リミナの方々の生態上、何事も決める際は決闘で勝った方が優先され、負けた方はそれに従うようですから、アクア・リタさんとリトさん……リトさんには勝ったかというとちょっと違いますが、お二方に勝ったシュメちゃんは、行く先を決める権利があるようなものなのではないでしょうか? 棲み処を出て付いて来ようとするくらいでもありますし」
「帰ってと言ったら帰ってくれると思う?」
「どうでしょう、権利があるとは言っても、少なからず敗者にも、ことを決めることは可能なようですから。何度も頼み込んでいたと言っていたので難しいのではないでしょうか」
「そう……」
アステルは小さくため息を付くと、メモリーと共にアクア・リタたちの元へと戻る。
「──ふたりとも、付いてくる分には別に良いよ」
「本当か!? ありがとうアステル=モシュメ!」
「必ず役に立つ。約束」
無事アステルから許可をもらい、喜ぶふたりにアステルは「ただし」と付け足す。
「ソナタって子たちに会ったときやリミナに戻ったとき、今から見せる物のことは絶対に誰にも話さないでね」
第三十三回 メモリーお姉ちゃんの豆知識!
『ドゥカッセ』について
ドゥカッセさんはパッソさんとブッセさんの母で、リミナでは一番の実力を持っていたアイタさんが亡くなった現在では、ドゥカッセさんがリミナで一番の実力を持っています。

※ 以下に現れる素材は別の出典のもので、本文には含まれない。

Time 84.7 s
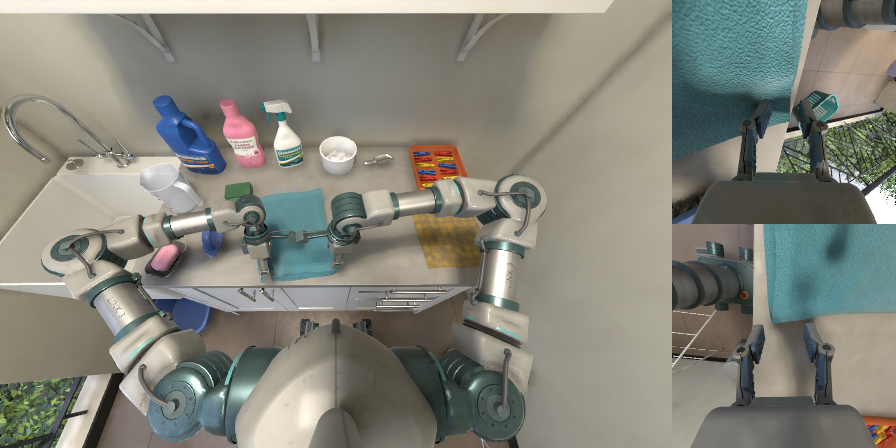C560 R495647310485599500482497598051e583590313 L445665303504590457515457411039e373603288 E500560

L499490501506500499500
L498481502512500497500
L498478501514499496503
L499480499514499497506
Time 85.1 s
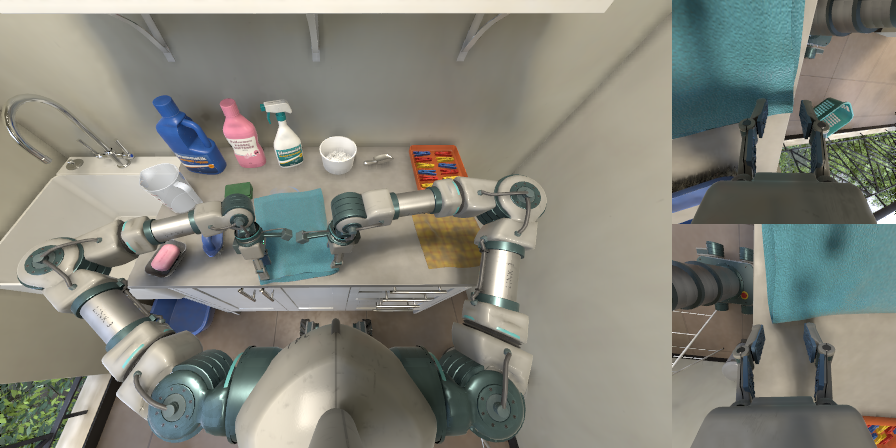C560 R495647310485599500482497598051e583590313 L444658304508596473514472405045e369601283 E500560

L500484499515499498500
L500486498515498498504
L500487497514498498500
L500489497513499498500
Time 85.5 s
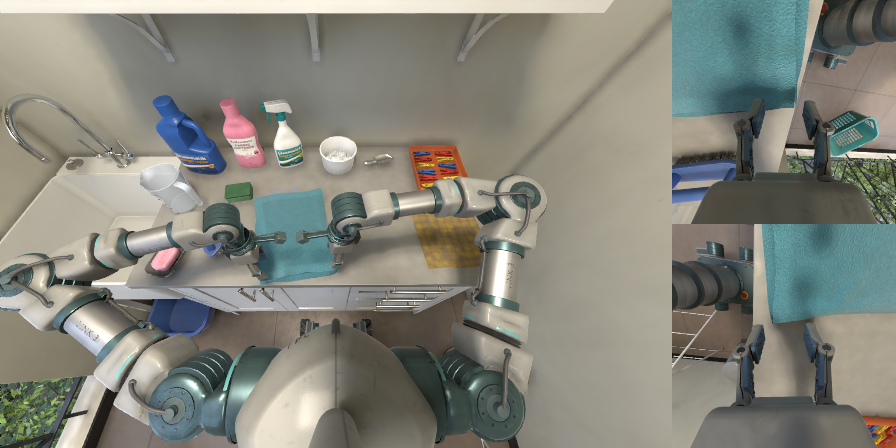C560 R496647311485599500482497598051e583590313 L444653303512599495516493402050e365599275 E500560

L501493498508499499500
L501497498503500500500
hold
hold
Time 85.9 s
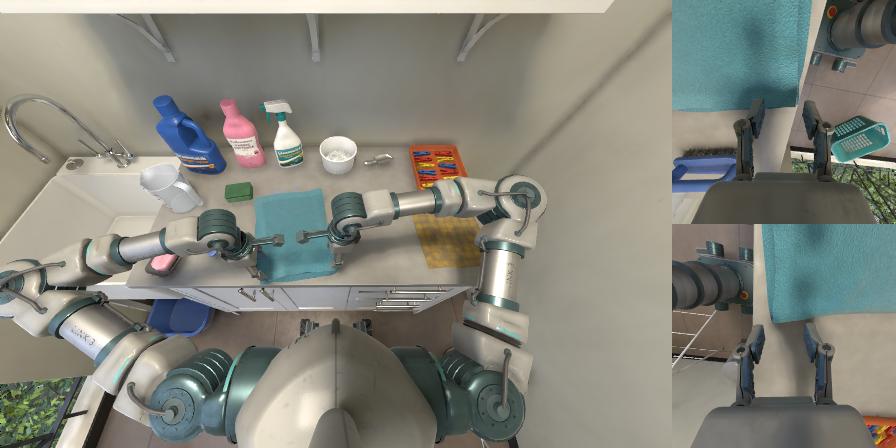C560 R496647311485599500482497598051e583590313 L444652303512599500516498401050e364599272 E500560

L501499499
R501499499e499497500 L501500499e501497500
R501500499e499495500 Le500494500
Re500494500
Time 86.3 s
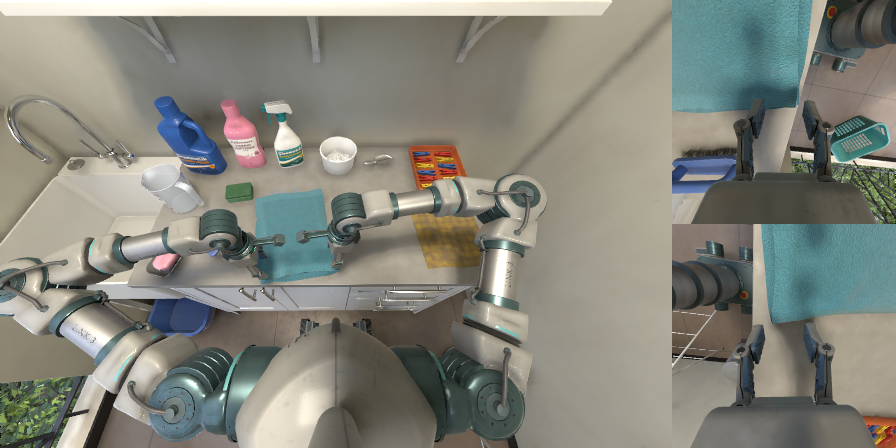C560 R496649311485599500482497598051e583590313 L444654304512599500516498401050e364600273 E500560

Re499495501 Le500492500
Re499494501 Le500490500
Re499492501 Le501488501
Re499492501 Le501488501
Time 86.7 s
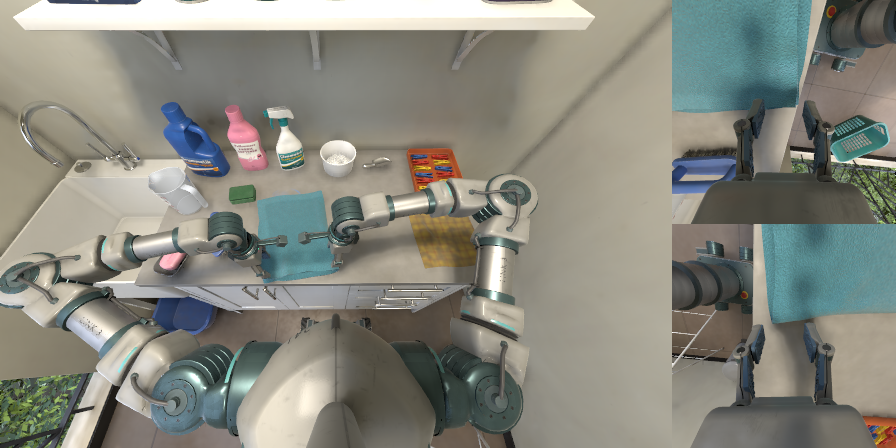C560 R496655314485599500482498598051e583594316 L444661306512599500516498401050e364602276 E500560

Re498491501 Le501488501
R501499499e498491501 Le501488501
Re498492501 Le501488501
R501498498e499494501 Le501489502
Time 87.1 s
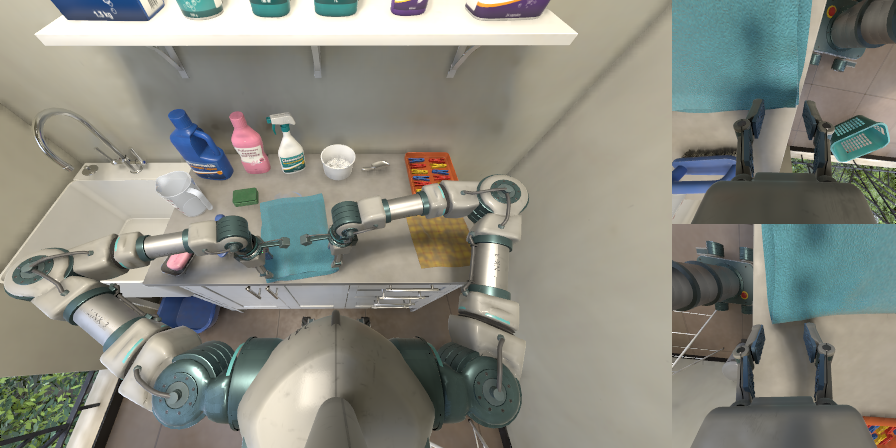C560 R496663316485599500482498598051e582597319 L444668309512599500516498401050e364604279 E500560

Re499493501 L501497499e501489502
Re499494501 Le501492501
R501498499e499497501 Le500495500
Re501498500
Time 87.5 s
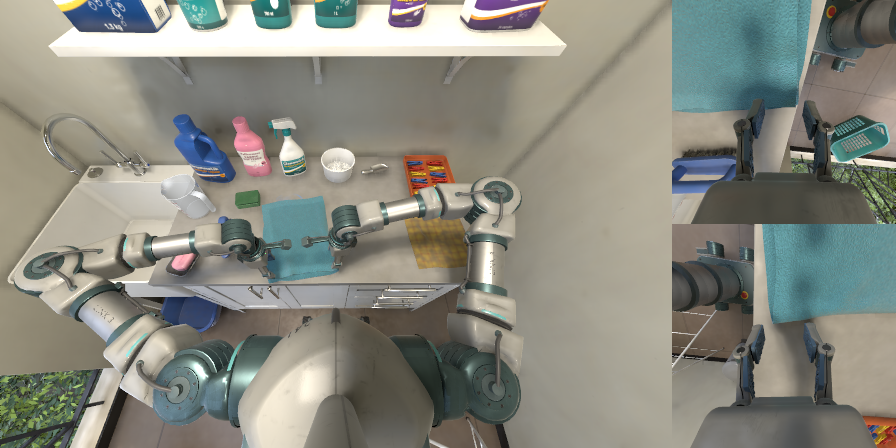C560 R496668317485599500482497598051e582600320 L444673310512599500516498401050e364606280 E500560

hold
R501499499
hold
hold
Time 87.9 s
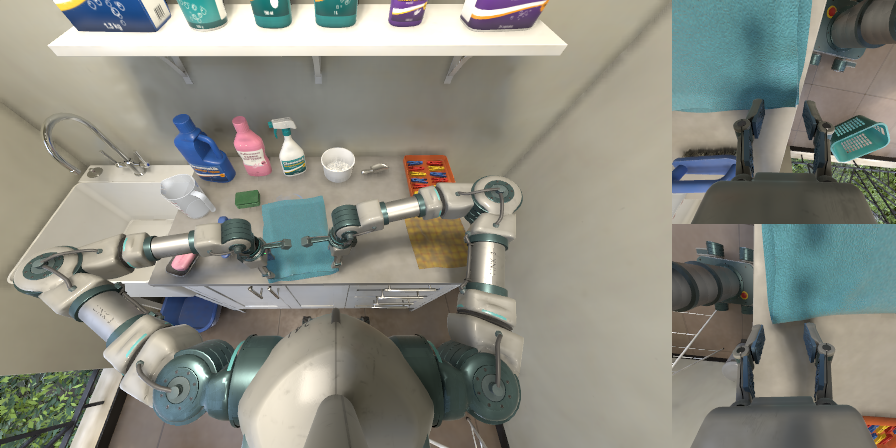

ほむほむなんですか? つい先日片腕を失ったばかりなのに、それでも一番強いのかって? そうなんです! もともとドゥカッセさんが槍を使う際、片腕と体を主に使い、もう片腕はその軽い補助としてしか使っていなかったようで、あまり支障はなかったそうなんです。
雨期の間、シュメちゃんがブッセさんの槍さばきを実際に体験してみたいと言って、よく放り飛ばされていたの見かけることがありました。
体験したシュメちゃんが言うには、“片腕を失ったとは思えないほど動きがなめらかで、まるで舞でも舞っているかのよう。リミナ一の実力があると言われるのも納得。”だそうです。
ただドゥカッセさんは、リミナ一の実力者だと言いましたが、リミナ内で意思決定をする際ほとんど出ることはなく、傍観者としてその場を見守っていることが多いらしく、その理由を聞いたのですが「ドゥカッセが決めると、そこからずっとドゥカッセが決めることになってしまうからね。すごく大変。前はアイタがやっていてくれたから、ドゥカッセはそれに従うだけで良かった。でも今は違う、すごく、面倒は嫌だから、一度も決めたくはないよ」と言っていました。
確かに物事の指揮を執るのは大変ですよねー。それがずっと続くとなればなおさら。ドゥカッセさんのお気持ち分かりますよー。まあ、お姉ちゃんは指揮を執ることないんですけどねぇー。